FasterLoans is not a lender but a service that matches you with lenders. So, we don’t charge people using our service a fee. The applications on our site are free of charge. However, lenders we recommend on our network must adhere to regulations governing short-term loans. So, confirm the regulations in your state to understand the types of fees you need to pay to access their service. This website only gathers the information the prospective borrower provides, so we’re not able to confirm the APR you will be charged by third-party networks. Also, our service does not get involved in the decision-making of lenders, including loan approval.
Representative APR Range
An annual percentage rate (APR) is a yearly interest that borrowers pay to lenders. This value is expressed as a percentage, which shows the yearly cost of funds throughout a loan term. The rate includes fees and costs associated with a transaction but does not include compounding. The APR provides a bottom-line number for consumers, which users can use to compare lenders.

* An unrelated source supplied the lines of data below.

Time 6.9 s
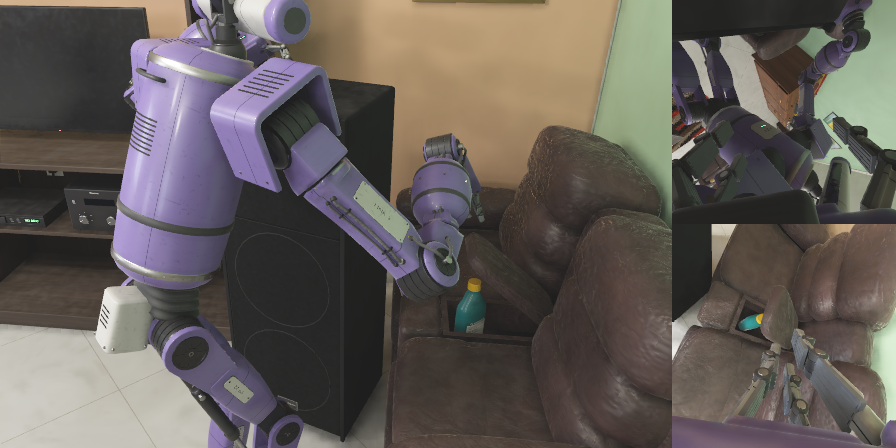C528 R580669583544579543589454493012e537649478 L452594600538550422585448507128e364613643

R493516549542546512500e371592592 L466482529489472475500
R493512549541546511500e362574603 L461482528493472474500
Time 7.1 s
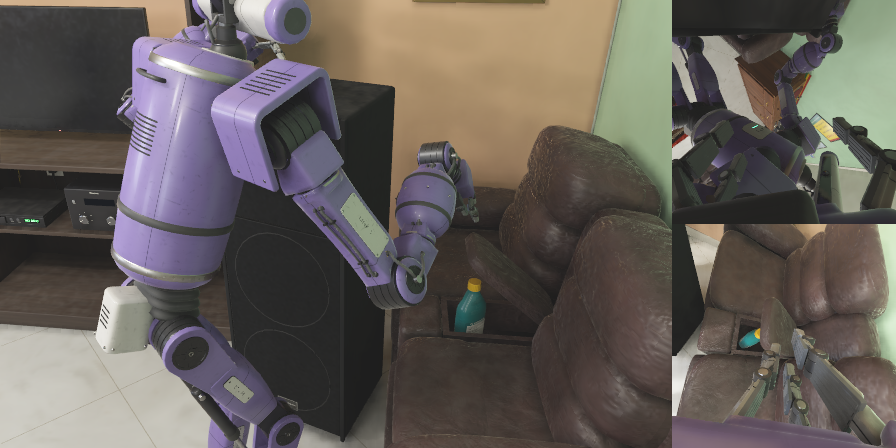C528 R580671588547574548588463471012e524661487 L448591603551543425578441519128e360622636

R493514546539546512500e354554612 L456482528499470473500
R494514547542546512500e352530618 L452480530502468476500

The annual percentage rate calculates the percentage of the principal a borrower pays each year by considering things like monthly payments. Also, APR shows the annual interest rate you pay on debt without accounting for compounding interest in that period. The 1968 Truth in Lending Act requires that lenders must disclose the APR they charge.
So, you can find out what your short-term loan will cost throughout its term. To calculate the APR, you need to multiply the periodic interest rate by the number of periods within the year you applied for the loan. An APR is typically higher than nominal interest, as it accounts for expenses accrued, including origination fees, insurance, and closing costs.

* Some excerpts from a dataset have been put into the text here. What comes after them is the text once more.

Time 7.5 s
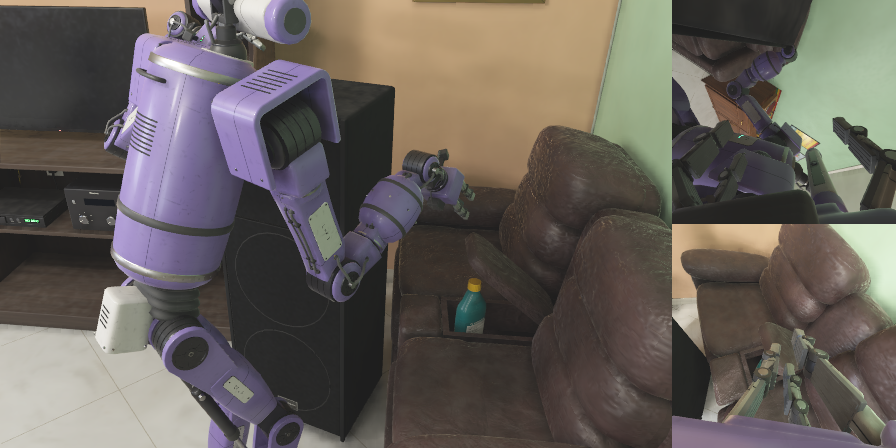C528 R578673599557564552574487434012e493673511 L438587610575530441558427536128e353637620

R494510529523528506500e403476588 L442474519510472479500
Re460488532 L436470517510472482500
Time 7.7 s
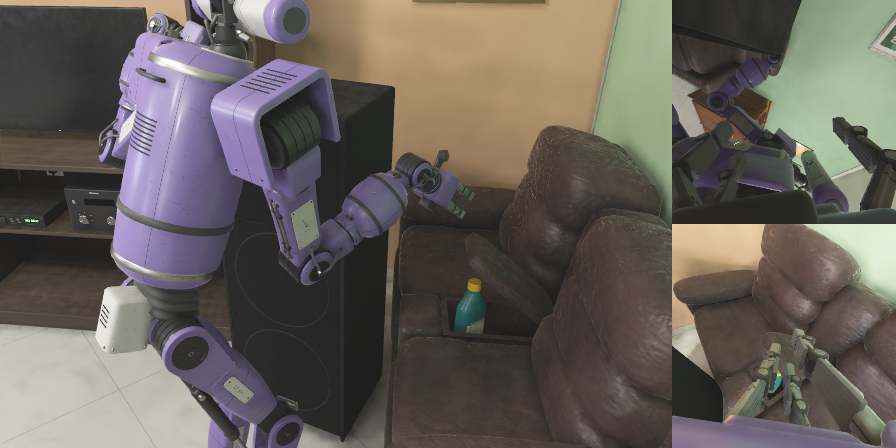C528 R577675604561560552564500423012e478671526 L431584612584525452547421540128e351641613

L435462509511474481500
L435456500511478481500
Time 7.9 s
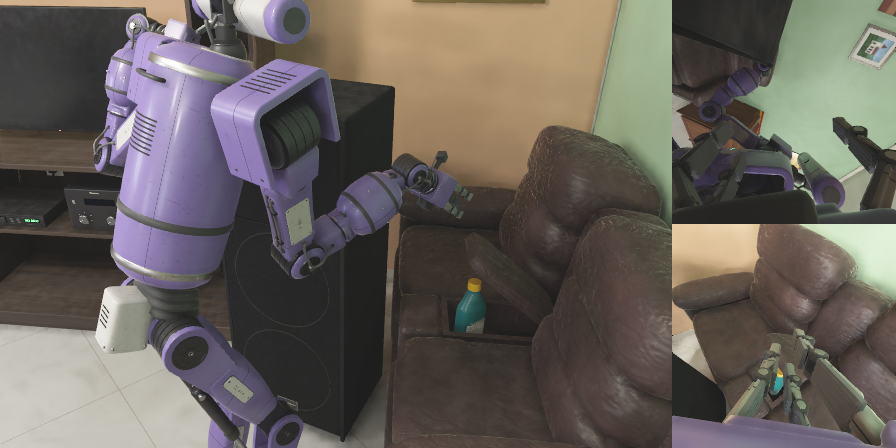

Implications of Late Payment
When you apply for a loan, you want to ensure it’s repaid on time as agreed. For most short-term loans, you will attract penalties for late repayment. This only makes your debt more expensive to handle, so you should always focus on ensuring the debt is settled as agreed. Any missed payments or default is recorded on your credit report, which affects your credit score and makes it difficult to access financial products in the future. If your lender sees you’re struggling to settle the debt, they can pass it on to a collection agency. For late repayment, you’ll be charged a late fee. For example, if your loan interest is 16%, the lender can charge you up to 30% interest for the same period. This makes the loan more expensive just by delaying repayment by a few days.
Implications of Non-Payment
Defaulting on a short-term loan like a payday loan can attract different penalties, including bank overdraft fees. Paying the loan late could lead to collection calls, can damage your credit score, and you might find yourself in court where an order is issued for the garnishment of your paycheck. If you have a binding agreement to pay the loan and you attached your wages when applying for the loan, you’re definitely going to lose. The lender will not waste time if the money is due, as they’ll withdraw from your bank account if you gave them access when accepting the loan agreement. If debits fail to go through, the lender can break the charge into small chunks to extract any amount in your account.

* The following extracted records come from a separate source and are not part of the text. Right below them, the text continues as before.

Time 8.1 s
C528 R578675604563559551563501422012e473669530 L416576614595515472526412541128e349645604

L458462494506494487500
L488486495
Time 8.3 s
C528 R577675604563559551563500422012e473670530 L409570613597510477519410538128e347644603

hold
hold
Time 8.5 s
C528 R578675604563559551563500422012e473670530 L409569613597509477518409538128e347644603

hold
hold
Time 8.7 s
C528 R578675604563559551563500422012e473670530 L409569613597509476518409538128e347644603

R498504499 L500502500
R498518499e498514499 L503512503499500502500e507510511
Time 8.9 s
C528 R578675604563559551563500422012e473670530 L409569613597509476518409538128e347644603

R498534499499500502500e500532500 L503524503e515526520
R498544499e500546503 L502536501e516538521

You may get extra fees if you pay your loan late. The fees called nonsufficient funds are charged if you lack the money to cover a transaction. In extreme cases, the collection agency could take you to court. This could lead to liens on property and wage garnishment.
The lender tries to collect the debt within 60 days. If the borrower cannot pay the loan within the given time frame, the lender will switch to a third-party collection agency. The collection agency will call you and also send letters regularly until the debt is repaid.
Impact on Credit Score
When you repay on time, your credit is not affected. However, when you default on the loan and the debt is sent to a collection agency, you could see a dip in your credit score. Rebuilding your credit score is a long process, so you should avoid negative credit history by repaying the loan on time.
If your loan becomes past due, some lenders on our network can renew the loan automatically. Check your loan agreement for the lender’s policy on loan renewal before signing the loan agreement. If the loan is renewed, you will get additional charges as prescribed by the lender, and you will also have information about the minimum term. The lender can offer other options besides renewal, including an ability to settle the loan in full later or an agreement to repay the loan in installments.